К этому времени Бон-Бон твердо решил nil admirari[62] и сделал попытку подать требуемые бутылки. Он услышал, однако, в комнате странный звук, словно кто-то махал хвостом. На этот, хотя и крайне недостойный со стороны его величества, звук, наш философ не стал обращать внимания, он попросту дал пуделю пинка и велел ему лежать смирно. Меж тем посетитель продолжал свой рассказ:

– Я нашел, что Гораций на вкус очень схож с Аристотелем, – а вы знаете, я люблю разнообразие. Теренция я не мог отличить от Менандра[63]. Назон, к моему удивлению, обманчиво напоминал Никандра[64] под другим соусом. Вергилий[65] сильно отдавал Феокритом. Марциал[66] напомнил мне Архилоха[67], а Тит Ливий[68] определенно был Полибием[69] и не кем другим.

– И-и-ик! – ответил Бон-Бон, а его величество продолжал:

– Но если у меня и есть страстишка, monsieur Бон-Бон, – если и есть страстишка, так это к философам. Однако ж, позвольте мне сказать вам, сэр, что не всякий чер… – я хочу сказать, не всякий джентльмен умеет выбрать философа. Те, что подлиннее, – не хороши, и даже лучшие, если их не зачистишь, становятся горклыми из-за желчи.

– Зачистишь?

– Я хотел сказать, не вынешь из тела.

– Ну а как вы находите – и-и-ик – врачей?

– И не упоминайте о них! – мерзость! (Здесь его величество потянуло на рвоту). – Я откушал лишь одного ракалью Гиппократа – ну, и вонял же он асафетидой[70] – тьфу! тьфу! тьфу! – я подцепил простуду, полоща его в Стиксе, и вдобавок он наградил меня азиатской холерой.

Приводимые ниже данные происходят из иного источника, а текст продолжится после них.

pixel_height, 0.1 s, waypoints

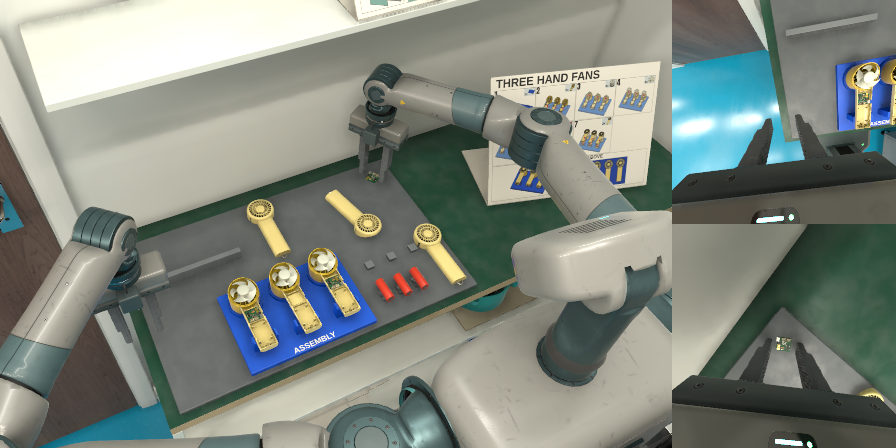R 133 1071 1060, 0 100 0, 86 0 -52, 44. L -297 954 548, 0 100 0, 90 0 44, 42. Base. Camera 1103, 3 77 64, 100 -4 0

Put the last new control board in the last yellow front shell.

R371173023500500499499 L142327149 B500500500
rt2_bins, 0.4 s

– Ско-ик-тина! – выкрикнул Бон-Бон. – Клистирная – и-и-ик – кишка! – и философ уронил слезу.

– В конце-то концов, – продолжал посетитель, – в конце-то концов, если чер… – если джентльмен хочет остаться в живых, он должен обладать хоть некоторыми талантами; у нас круглая физиономия – признак дипломатических способностей.